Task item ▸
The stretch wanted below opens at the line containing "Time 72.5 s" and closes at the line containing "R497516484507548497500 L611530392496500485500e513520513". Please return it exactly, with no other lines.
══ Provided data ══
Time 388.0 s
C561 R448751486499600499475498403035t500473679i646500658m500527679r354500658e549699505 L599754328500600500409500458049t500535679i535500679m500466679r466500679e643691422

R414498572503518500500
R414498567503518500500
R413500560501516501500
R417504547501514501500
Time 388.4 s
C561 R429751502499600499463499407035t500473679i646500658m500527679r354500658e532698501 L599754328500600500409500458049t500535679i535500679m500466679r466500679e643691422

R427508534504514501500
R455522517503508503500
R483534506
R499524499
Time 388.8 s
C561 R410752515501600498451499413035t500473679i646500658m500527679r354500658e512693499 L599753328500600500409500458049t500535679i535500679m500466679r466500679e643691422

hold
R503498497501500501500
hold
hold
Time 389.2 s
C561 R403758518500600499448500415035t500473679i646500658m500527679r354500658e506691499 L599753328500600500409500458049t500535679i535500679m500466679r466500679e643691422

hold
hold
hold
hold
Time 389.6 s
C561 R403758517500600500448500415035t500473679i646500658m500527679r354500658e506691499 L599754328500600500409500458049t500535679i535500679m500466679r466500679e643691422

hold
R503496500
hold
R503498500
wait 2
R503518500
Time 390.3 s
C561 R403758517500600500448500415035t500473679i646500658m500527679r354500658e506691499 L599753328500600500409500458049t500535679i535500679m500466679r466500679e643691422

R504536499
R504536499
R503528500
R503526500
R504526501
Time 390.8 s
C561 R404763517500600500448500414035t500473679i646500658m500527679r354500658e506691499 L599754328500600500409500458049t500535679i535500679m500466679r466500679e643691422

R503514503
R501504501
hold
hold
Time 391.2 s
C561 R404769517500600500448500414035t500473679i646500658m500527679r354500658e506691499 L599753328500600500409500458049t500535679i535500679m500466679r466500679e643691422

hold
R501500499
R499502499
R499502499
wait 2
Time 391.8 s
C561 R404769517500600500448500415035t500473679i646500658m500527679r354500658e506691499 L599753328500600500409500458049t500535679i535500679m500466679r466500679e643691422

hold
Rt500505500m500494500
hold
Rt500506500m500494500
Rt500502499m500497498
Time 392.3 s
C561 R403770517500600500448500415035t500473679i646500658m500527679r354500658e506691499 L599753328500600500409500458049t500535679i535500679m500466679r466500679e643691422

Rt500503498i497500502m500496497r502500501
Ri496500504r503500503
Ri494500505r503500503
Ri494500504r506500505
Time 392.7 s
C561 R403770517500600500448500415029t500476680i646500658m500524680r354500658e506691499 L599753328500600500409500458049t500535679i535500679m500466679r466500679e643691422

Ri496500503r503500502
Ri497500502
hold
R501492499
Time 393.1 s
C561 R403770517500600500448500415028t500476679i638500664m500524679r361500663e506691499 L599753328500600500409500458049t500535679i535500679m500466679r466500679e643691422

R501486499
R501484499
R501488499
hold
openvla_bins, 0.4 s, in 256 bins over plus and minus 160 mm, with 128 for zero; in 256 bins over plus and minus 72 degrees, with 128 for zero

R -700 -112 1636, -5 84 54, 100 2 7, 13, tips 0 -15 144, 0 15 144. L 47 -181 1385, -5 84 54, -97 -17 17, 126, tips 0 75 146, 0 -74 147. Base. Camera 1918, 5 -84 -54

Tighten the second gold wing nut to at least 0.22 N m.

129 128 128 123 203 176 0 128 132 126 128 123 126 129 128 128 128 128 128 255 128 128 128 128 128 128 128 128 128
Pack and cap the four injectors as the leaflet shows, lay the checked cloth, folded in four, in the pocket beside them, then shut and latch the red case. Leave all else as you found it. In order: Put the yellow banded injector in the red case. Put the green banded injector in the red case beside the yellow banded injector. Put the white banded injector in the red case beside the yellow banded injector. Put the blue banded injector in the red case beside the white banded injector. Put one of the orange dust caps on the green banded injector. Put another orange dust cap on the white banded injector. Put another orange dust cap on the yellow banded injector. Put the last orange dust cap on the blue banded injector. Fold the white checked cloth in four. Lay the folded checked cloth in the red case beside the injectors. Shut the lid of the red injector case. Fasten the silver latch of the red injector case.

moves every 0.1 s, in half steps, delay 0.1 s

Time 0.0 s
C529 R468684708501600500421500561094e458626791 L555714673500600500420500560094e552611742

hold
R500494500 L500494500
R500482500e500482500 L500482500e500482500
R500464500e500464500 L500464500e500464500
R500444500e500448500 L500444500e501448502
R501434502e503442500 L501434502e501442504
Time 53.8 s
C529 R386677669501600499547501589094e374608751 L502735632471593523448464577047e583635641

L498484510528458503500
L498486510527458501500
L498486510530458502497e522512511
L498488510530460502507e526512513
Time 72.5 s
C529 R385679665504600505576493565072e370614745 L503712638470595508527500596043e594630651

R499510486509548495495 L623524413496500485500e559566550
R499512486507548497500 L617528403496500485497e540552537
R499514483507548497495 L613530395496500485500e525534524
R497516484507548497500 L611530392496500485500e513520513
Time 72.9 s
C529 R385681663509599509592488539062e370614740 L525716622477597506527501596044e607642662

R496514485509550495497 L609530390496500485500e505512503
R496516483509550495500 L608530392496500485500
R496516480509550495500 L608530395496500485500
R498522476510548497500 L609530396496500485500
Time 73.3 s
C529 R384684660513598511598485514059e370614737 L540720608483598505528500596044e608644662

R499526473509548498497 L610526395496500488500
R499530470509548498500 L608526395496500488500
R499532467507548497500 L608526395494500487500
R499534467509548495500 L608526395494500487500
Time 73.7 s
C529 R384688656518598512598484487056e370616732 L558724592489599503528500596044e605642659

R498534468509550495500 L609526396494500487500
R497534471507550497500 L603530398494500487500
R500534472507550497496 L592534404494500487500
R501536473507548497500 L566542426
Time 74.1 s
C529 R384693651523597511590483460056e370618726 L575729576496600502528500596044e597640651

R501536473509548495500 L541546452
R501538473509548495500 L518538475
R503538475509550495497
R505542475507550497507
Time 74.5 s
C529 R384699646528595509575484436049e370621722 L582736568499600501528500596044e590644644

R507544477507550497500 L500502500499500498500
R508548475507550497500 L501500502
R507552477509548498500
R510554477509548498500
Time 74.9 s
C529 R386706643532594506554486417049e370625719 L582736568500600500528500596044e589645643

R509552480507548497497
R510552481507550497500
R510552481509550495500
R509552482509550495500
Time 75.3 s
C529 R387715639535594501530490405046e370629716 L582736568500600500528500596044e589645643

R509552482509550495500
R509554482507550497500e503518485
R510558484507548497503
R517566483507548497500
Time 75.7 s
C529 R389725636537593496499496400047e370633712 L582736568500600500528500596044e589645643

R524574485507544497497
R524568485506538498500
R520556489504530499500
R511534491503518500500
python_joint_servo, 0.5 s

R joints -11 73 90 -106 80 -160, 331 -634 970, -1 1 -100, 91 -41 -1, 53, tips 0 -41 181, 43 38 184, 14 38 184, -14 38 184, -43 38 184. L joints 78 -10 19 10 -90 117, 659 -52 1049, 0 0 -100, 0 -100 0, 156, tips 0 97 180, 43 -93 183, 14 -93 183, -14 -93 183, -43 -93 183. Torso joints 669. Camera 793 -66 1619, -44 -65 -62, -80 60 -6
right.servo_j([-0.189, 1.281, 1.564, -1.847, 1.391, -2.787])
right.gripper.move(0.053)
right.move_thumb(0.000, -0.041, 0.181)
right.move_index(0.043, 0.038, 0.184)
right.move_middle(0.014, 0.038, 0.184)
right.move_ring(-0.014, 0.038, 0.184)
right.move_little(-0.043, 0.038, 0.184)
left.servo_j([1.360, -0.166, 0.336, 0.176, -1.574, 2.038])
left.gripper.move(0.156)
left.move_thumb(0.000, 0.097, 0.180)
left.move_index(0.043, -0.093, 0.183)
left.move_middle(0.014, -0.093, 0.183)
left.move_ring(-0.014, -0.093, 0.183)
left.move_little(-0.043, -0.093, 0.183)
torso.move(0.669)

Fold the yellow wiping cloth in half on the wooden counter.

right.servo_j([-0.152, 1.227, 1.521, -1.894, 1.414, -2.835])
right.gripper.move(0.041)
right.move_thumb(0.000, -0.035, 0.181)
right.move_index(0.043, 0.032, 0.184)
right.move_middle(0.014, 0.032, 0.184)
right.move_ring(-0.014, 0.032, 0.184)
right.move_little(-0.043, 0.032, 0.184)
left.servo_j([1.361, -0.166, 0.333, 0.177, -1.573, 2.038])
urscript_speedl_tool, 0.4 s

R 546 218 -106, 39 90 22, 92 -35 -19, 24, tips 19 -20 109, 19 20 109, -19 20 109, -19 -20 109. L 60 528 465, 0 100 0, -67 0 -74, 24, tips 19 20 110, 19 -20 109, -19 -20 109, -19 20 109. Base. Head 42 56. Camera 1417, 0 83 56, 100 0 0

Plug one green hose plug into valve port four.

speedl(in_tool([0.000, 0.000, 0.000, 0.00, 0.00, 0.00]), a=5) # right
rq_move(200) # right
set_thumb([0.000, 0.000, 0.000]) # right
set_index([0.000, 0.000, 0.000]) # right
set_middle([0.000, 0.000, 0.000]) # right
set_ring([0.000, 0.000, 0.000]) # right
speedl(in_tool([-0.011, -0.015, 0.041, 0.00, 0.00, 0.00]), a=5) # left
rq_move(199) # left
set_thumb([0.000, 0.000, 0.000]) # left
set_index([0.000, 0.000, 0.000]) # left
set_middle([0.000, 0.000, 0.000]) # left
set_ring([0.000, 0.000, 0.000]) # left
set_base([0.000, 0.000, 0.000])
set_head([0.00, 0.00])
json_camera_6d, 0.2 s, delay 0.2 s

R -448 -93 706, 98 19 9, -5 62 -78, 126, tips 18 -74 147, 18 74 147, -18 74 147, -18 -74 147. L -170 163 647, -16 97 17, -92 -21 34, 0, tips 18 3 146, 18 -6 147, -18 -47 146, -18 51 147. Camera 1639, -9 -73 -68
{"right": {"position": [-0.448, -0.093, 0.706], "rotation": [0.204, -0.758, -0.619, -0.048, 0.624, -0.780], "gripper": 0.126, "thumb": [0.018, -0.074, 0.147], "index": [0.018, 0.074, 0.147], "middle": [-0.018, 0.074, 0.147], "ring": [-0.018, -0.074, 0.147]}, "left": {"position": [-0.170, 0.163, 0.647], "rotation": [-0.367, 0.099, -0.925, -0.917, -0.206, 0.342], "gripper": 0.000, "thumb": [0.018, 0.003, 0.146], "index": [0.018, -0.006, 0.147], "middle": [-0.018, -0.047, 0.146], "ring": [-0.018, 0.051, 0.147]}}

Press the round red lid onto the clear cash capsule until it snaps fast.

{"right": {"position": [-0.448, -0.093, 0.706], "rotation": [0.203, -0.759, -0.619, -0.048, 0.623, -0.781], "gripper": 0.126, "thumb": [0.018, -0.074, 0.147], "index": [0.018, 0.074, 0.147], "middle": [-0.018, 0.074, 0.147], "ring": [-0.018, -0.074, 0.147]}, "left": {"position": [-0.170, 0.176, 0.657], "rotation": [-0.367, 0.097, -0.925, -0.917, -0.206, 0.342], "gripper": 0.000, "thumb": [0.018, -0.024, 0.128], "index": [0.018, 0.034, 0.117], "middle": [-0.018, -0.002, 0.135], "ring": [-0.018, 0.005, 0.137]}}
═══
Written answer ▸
Time 72.5 s
C529 R385679665504600505576493565072e370614745 L503712638470595508527500596043e594630651

R499510486509548495495 L623524413496500485500e559566550
R499512486507548497500 L617528403496500485497e540552537
R499514483507548497495 L613530395496500485500e525534524
R497516484507548497500 L611530392496500485500e513520513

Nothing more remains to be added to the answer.